Vito Garofalo: un inatteso evocatore di anime e di colori

Se vi collegate al suo sito, Vito Garofalo si presenta come ‘comico’ e ‘pittore’, ‘artista a 360 gradi’.

Vito Garofalo opere
Vito Garofalo opere

Nelle attività come comico, tante sono le esperienze nel teatro di strada, clownesco e sperimentale, nel cabaret, nel circo e in televisione. Per quanto riguarda il cabaret ricordiamo le sue presenze al Cab 41, in via fratelli Carle, locale unico nel panorama torinese; in televisione è andato in onda a ‘Zelig Off’ con Roberto Carnevale e, interpretando il personaggio del Mimo Demenziale, a ‘Tu si que vales’ del 2015. Ricordo inoltre i suoi spettacoli ‘Porta chi vuoi’ con la regia di Francesco Damiano e ‘Il giro di Vito’ con quella di Bruno Furnari.

L’approdo di Vito Garofalo alla pittura avviene tardi, in un periodo per lui difficile, segnato da problemi familiari e personali, che gli causano profonde sofferenze.
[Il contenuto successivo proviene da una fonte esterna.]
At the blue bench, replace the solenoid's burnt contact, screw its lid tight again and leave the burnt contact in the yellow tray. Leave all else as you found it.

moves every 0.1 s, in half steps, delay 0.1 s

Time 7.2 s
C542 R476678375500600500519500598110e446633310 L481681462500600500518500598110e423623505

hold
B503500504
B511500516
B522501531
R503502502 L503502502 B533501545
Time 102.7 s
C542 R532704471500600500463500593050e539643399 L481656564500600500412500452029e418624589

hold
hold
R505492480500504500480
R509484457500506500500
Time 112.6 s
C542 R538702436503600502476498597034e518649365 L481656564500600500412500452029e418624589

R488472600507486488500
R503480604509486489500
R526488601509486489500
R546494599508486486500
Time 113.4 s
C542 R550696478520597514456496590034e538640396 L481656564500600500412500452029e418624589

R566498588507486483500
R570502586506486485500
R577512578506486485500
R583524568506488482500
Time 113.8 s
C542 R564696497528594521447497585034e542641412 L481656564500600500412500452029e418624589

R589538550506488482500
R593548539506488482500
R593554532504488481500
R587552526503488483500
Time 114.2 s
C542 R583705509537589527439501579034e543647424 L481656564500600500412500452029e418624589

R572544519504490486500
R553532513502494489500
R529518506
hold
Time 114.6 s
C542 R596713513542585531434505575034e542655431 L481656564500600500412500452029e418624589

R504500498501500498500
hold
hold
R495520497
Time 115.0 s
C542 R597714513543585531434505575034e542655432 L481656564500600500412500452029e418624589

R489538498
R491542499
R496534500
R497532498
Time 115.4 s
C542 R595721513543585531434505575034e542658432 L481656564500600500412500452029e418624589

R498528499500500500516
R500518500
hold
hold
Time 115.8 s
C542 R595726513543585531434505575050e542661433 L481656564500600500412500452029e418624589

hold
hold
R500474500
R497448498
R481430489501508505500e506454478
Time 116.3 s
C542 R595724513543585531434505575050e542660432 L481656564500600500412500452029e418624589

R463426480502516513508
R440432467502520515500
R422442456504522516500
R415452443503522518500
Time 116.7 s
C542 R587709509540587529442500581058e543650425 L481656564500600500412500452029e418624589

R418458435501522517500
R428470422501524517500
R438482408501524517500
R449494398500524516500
Carattere pronto e generoso nel dare agli altri, molto timido e schivo nel chiedere, cerca sempre le risposte in se stesso, nel proprio intimo e, in un rapporto quasi medianico, con chi questo mondo lo ha lasciato.

Il suo modo di evocare e ritrovare quello che ha perso e che si è allontanato con la morte, Vito Garofalo lo ha trovato nel dipingere, una scoperta all’inizio nascosta, coltivata nelle ore più profonde delle sue notti con una dedizione continua e ostinata, perché Vito sa bene che, senza esercizio e senza sacrificio, nulla può essere raggiunto. Specie all’inizio ma anche oggi, presentando le sue opere, Vito chiede spesso consigli, ascolta, si confronta e, ragionando con saggezza, si perfeziona.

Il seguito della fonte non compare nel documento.